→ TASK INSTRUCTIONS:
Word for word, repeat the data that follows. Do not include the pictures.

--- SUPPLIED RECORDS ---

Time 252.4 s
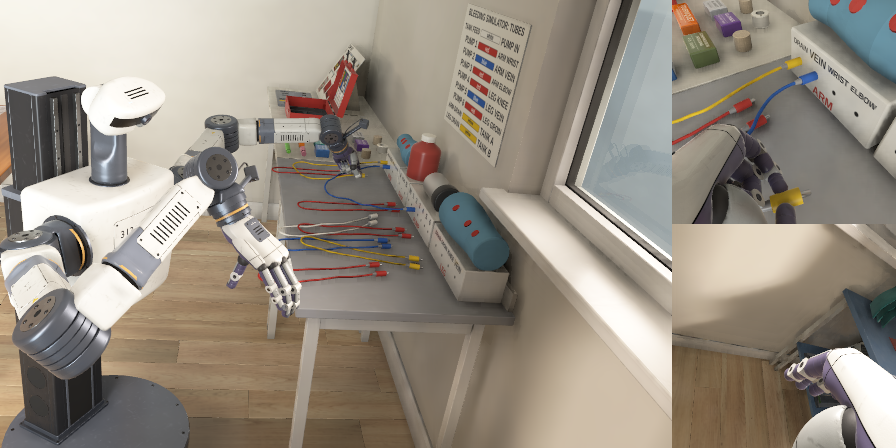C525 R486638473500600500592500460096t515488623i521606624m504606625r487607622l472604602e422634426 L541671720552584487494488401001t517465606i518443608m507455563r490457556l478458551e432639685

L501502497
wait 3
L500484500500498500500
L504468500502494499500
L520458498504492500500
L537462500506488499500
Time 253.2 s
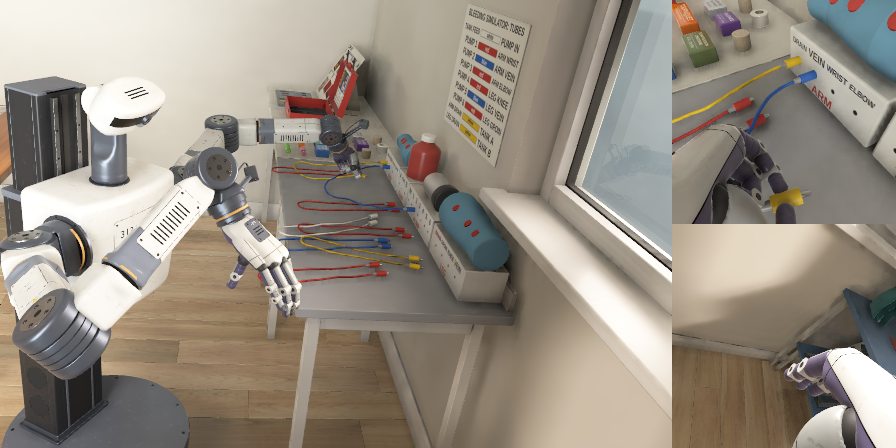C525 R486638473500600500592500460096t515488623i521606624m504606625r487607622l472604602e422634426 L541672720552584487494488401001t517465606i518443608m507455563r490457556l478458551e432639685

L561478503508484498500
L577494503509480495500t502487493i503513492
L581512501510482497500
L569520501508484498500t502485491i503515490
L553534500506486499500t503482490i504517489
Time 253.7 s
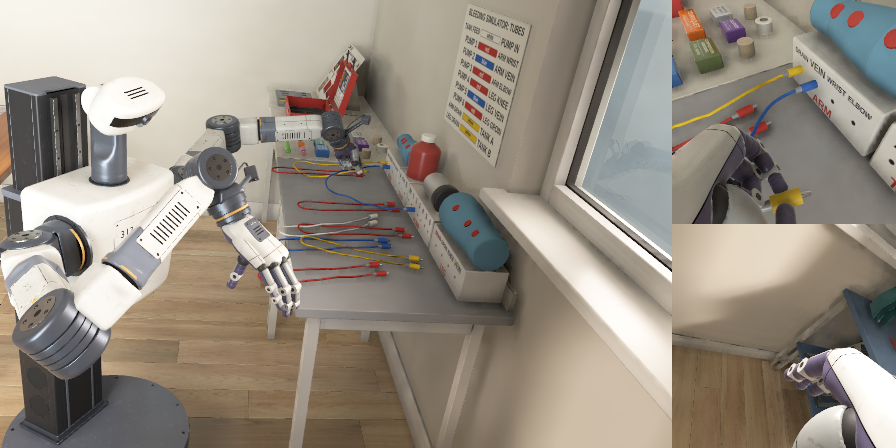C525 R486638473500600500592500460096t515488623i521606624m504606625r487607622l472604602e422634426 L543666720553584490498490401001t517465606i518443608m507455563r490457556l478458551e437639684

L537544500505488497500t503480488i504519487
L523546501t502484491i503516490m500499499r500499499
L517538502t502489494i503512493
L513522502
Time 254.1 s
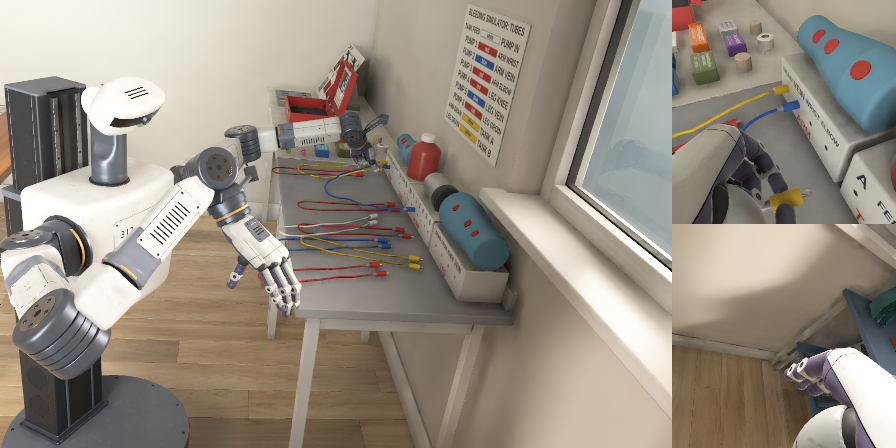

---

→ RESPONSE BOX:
Time 252.4 s
C525 R486638473500600500592500460096t515488623i521606624m504606625r487607622l472604602e422634426 L541671720552584487494488401001t517465606i518443608m507455563r490457556l478458551e432639685

L501502497
wait 3
L500484500500498500500
L504468500502494499500
L520458498504492500500
L537462500506488499500
Time 253.2 s
C525 R486638473500600500592500460096t515488623i521606624m504606625r487607622l472604602e422634426 L541672720552584487494488401001t517465606i518443608m507455563r490457556l478458551e432639685

L561478503508484498500
L577494503509480495500t502487493i503513492
L581512501510482497500
L569520501508484498500t502485491i503515490
L553534500506486499500t503482490i504517489
Time 253.7 s
C525 R486638473500600500592500460096t515488623i521606624m504606625r487607622l472604602e422634426 L543666720553584490498490401001t517465606i518443608m507455563r490457556l478458551e437639684

L537544500505488497500t503480488i504519487
L523546501t502484491i503516490m500499499r500499499
L517538502t502489494i503512493
L513522502
Time 254.1 s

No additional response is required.